The old man’s voice grew urgent, almost angry. “I came to give you the truth, Hunting Wolf, and that truth is that you must hate the Trickster as you hate yourself. And hate yourself, you must. You killed your father. What man could love himself who has taken the life of the one who gave him life? And you should hate your wife. She has stolen your love. Hate, hate, hate. That is the trick. Now use the Isksaksin. Quickly. Do not prepare.”
The flames between them flared, almost as if they echoed Calvin’s sudden anger. Sam wrestled with the old man’s ugly words, words that sounded so alien on the shaman’s tongue. Calvin’s power was of love. Now he was here to help Sam hate. He reeled from it as he sat staring into the orange dancing flames.
The flames that were so bright.
The flames that were giving no heat at all.

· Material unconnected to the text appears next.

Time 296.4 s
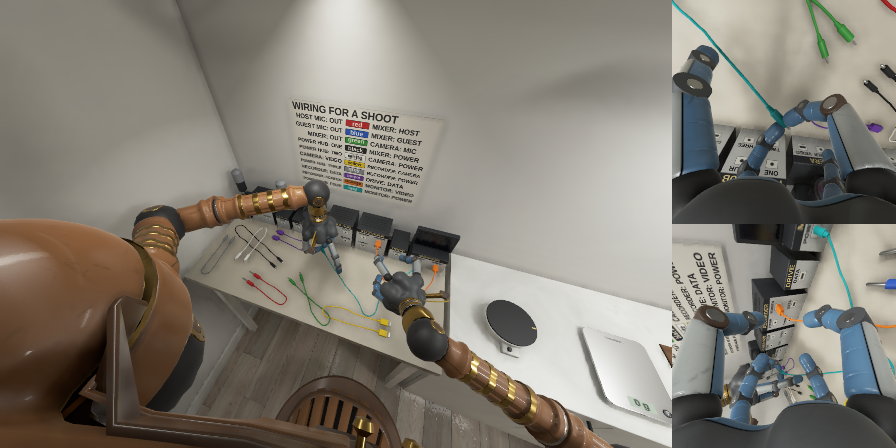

His eyes slowly lifted to the figure opposite and as they did so the heatless flames seemed to grow higher, stopping him from seeing Calvin’s face. Sam’s eyes traveled down the old shaman’s body. The wool jacket, the cord trousers, the Timberland boots. Calvin’s jacket was open, just as it was when he went to fetch wood, and on the thick leather belt around his waist Sam could see the medicine bundle hanging. The image of this same bundle that he held in his hand now, on the other side of this pretense of a fire.
He wailed and leaped to his feet, and the height let him look directly down into the face that had been talking to him. It started to laugh. That filthy noise again, touching the inside of his head like a rapist stroking a tethered thigh.
Sam gaped for a moment, defiled and violated by its trickery, then ran from the tunnel, gasping in the freezing air, his eyes swiveling in the dim, snow-lit night, searching in between those dark tree trunks for what he dared not see.